Other hardware bits include a Snapdragon 800 CPU at 2.2Ghz, 2GB RAM, and 32GB storage my T-Mobile model. No SD card, or removeable battery is available in the G2. In operation, the high-end hardware all worked well together, the device benchmarks slightly higher than the Nexus 5 smartphone that shares similar internals and Snapdragon CPU.

Software: Since most modern smartphone falls into predictable categories of low-end, midrange, and high-end, manufacturers – most notoriously, LG and Samsung, have relied on heavily modified Android software to differentiate their handsets. LG’s implementation of Android carrier very cartoony UI styling, with very bright coloring. It performs better than Samsung Touchwiz, but is just as intrusive. LG has also implemented a number of conflicting software options, such as LG Cloud storage that overa with services offered by Google. Overall, the software is middle of the road, rating behind that of stock Android, and lighter skinnings such as those from Sony – but above the heavier Samsung interface. Notable enhancements that came with the additional bloat, include “Knock-On”, which allows the phone to be waken, or placed in sleep with two taps. Other features such as slide-aside are not as useful, again conflicting with built-in Android multi-tasking.

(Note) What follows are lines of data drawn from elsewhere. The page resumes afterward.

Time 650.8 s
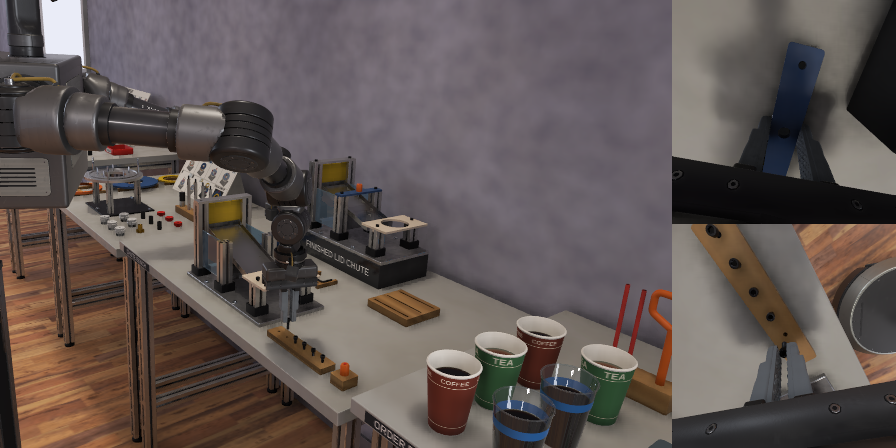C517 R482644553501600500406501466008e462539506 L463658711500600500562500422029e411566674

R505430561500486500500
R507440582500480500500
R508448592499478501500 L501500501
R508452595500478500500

Camera: A special mention is needed for the camera on the LG G2. At 13MP, it is not competing on numbers with Nokia or Sony, which have higher specs sensors. It does however include optical image stabilization which help churn out great images consistently. The camera has more lag than most any other phone I have tested – but in stock form offered 9-point auto focus, which while nice – was likely slowing it down.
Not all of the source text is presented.